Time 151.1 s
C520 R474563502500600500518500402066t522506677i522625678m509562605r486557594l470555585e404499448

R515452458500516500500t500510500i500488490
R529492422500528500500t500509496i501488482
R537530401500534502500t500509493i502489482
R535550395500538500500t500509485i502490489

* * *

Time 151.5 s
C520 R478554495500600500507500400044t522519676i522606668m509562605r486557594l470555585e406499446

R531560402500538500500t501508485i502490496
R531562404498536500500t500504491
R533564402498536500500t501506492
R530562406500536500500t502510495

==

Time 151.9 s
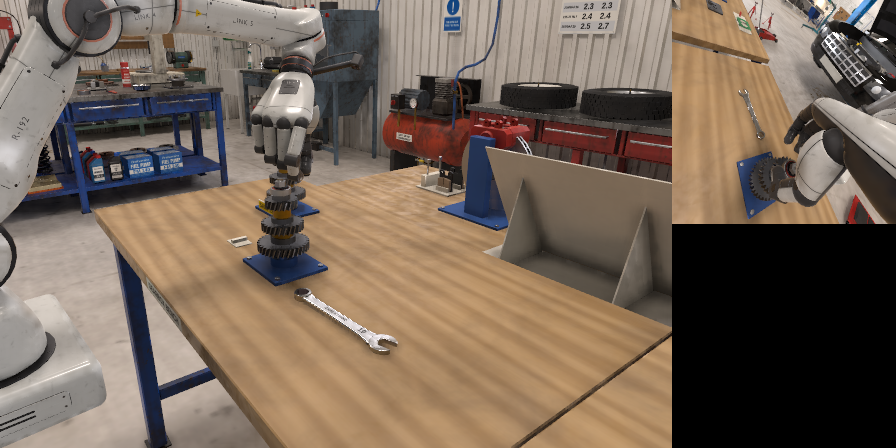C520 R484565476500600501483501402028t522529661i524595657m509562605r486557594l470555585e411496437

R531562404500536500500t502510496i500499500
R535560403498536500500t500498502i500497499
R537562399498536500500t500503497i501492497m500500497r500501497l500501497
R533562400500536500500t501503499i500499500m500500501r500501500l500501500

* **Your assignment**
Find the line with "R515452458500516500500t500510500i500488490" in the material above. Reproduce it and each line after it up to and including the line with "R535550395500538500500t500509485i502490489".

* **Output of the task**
R515452458500516500500t500510500i500488490
R529492422500528500500t500509496i501488482
R537530401500534502500t500509493i502489482
R535550395500538500500t500509485i502490489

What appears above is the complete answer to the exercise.